Liao J G, Chin Khew-Voon
Drexel University School of Public Health, Philadelphia, PA 19102, USA.
Bioinformatics. 2007 Aug 1;23(15):1945-51. doi: 10.1093/bioinformatics/btm287. Epub 2007 May 31.
Logistic regression is a standard method for building prediction models for a binary outcome and has been extended for disease classification with microarray data by many authors.
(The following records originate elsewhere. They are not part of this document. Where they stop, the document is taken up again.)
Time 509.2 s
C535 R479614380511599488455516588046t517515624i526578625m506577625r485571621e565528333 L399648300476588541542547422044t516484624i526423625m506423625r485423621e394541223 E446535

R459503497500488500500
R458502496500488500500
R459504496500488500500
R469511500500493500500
A feature (gene) selection step, however, must be added to penalized logistic modeling due to a large number of genes and a small number of subjects. Model selection for this two-step approach requires new statistical tools because prediction error estimation ignoring the feature selection step can be severely downward biased. Generic methods such as cross-validation and non-parametric bootstrap can be very ineffective due to the big variability in the prediction error estimate.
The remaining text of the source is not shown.